Юный Очер, наделенный горячим темпераментом, принимал живейшее участие в деятельности клуба и скоро сделался там предметом всеобщего внимания. В клубе обсуждались вопросы, которые вносились затем в повестку дня Национального собрания. Пройдя отличную школу политического воспитания среди «Друзей закона», Поль Очер 7 августа 1790 года вступил в якобинский клуб.

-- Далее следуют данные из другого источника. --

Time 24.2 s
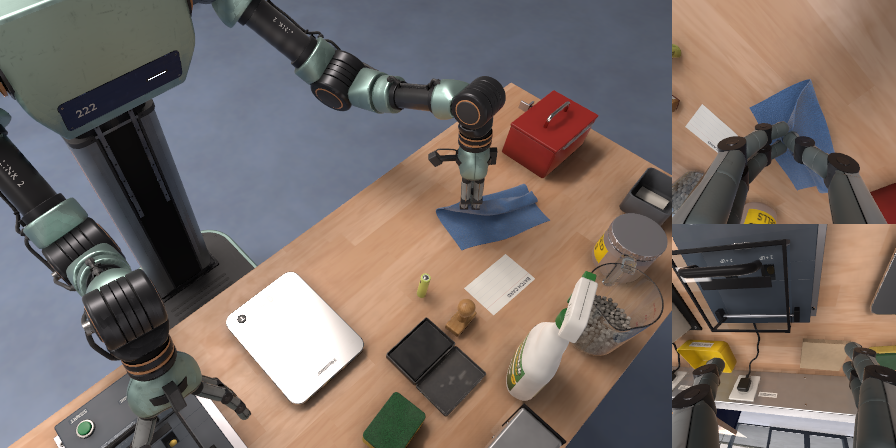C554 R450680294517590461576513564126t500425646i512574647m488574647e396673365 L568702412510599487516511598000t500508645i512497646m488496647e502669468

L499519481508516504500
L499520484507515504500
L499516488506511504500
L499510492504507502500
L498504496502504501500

А вскоре после этого над головой молодого якобинца разразилась гроза. Когда Очер вместе с воспитателем был в городе Овернь, умер его слуга, которому юноша сочинил трогательную эпитафию следующего содержания: «Франц-Иосиф Клеман, швейцарец из кантона Вадт (Во), 15 лет служил Полю Очеру, графу Строганову… Положенные здесь Евангелие и катехизис человеческих и гражданских прав свидетельствуют о его религиозных и общежитейских убеждениях… Пусть те, кому попадутся эти строки, почтят память человека… любившего выше всего свободу и добродетель».

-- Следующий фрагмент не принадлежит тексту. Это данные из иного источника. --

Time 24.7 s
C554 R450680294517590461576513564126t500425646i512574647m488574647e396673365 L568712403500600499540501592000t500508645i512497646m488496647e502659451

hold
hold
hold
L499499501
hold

Похороны Франца-Иосифа Клемана были совершены без участия духовенства, и хотя в самой эпитафии ничего криминального не было, она раскрывала подлинное имя молодого русского якобинца, бросавшего своим поведением вызов и церкви, и царскому трону, к которому был столь приближен отец Поля Очера.
Полю Очеру, вновь ставшему Павлом Александровичем Строгановым, императрица предписала немедленно вернуться на родину, запретив заодно вступать в русские пределы монтаньяру Ромму. «Я давно противился той грозе, которая на днях разразилась… — с сокрушением писал Александр Сергеевич воспитателю своего сына. — Признано крайне опасным оставлять за границей и, главное, в стране, обуреваемой безначалием, молодого человека…»
Бывший якобинец Поль Очер по велению императрицы был отправлен в подмосковное село Братцево, где он женился на княжне Софье Владимировне Голицыной. В 1795 году у молодых супругов родился первенец, названный в честь деда Александром. В конце своего царствования императрица простила-таки якобинское прошлое Строганова-сына и позволила ему вернуться в Петербург, где он уже при Павле сблизился с Александром, став одним из самых близких его друзей, с которым тот любил вести политические беседы. Павел Строганов, несмотря на перенесенную опалу, сохранил верность своим убеждениям и, видимо, внес немалый вклад в развитие либеральных мечтаний наследника престола. Во всяком случае, в письме Лагарпу от 27 сентября 1797 года будущий русский император подчеркивал, что, если судьба вручит ему трон, он намерен дать России свободу, о чем знают лишь три близких к нему человека: Н. Н. Новосильцев, князь А. А. Чарторийский и П. А. Строганов…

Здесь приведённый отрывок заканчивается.